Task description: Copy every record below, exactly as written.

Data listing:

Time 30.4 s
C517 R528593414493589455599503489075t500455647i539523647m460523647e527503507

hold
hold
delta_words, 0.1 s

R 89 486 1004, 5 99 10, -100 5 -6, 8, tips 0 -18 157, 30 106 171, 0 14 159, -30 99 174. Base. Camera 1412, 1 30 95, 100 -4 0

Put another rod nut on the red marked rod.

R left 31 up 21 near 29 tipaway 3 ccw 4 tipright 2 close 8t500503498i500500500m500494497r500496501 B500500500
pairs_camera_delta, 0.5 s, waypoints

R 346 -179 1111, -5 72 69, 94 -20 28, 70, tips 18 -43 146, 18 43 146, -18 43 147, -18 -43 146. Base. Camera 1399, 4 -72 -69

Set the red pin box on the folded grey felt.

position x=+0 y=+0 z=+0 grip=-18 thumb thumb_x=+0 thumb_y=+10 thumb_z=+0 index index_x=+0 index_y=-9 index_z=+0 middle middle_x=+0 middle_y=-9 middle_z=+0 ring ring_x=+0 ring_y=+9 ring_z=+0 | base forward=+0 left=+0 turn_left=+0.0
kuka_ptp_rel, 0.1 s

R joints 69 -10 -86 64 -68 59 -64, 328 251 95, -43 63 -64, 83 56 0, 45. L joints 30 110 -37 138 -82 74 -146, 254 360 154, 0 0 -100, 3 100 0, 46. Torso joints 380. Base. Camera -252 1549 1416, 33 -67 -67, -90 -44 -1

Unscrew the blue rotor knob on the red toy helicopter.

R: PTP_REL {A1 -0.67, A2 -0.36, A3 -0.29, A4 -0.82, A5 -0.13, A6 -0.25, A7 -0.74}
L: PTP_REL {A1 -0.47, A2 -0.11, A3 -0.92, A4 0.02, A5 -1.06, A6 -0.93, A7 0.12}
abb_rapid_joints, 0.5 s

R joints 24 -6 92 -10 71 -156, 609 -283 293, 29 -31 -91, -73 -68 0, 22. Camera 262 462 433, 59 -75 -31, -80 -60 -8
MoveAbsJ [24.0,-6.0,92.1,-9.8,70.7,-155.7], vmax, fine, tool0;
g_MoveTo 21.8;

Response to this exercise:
Time 30.4 s
C517 R528593414493589455599503489075t500455647i539523647m460523647e527503507

hold
hold
delta_words, 0.1 s

R 89 486 1004, 5 99 10, -100 5 -6, 8, tips 0 -18 157, 30 106 171, 0 14 159, -30 99 174. Base. Camera 1412, 1 30 95, 100 -4 0

Put another rod nut on the red marked rod.

R left 31 up 21 near 29 tipaway 3 ccw 4 tipright 2 close 8t500503498i500500500m500494497r500496501 B500500500
pairs_camera_delta, 0.5 s, waypoints

R 346 -179 1111, -5 72 69, 94 -20 28, 70, tips 18 -43 146, 18 43 146, -18 43 147, -18 -43 146. Base. Camera 1399, 4 -72 -69

Set the red pin box on the folded grey felt.

position x=+0 y=+0 z=+0 grip=-18 thumb thumb_x=+0 thumb_y=+10 thumb_z=+0 index index_x=+0 index_y=-9 index_z=+0 middle middle_x=+0 middle_y=-9 middle_z=+0 ring ring_x=+0 ring_y=+9 ring_z=+0 | base forward=+0 left=+0 turn_left=+0.0
kuka_ptp_rel, 0.1 s

R joints 69 -10 -86 64 -68 59 -64, 328 251 95, -43 63 -64, 83 56 0, 45. L joints 30 110 -37 138 -82 74 -146, 254 360 154, 0 0 -100, 3 100 0, 46. Torso joints 380. Base. Camera -252 1549 1416, 33 -67 -67, -90 -44 -1

Unscrew the blue rotor knob on the red toy helicopter.

R: PTP_REL {A1 -0.67, A2 -0.36, A3 -0.29, A4 -0.82, A5 -0.13, A6 -0.25, A7 -0.74}
L: PTP_REL {A1 -0.47, A2 -0.11, A3 -0.92, A4 0.02, A5 -1.06, A6 -0.93, A7 0.12}
abb_rapid_joints, 0.5 s

R joints 24 -6 92 -10 71 -156, 609 -283 293, 29 -31 -91, -73 -68 0, 22. Camera 262 462 433, 59 -75 -31, -80 -60 -8
MoveAbsJ [24.0,-6.0,92.1,-9.8,70.7,-155.7], vmax, fine, tool0;
g_MoveTo 21.8;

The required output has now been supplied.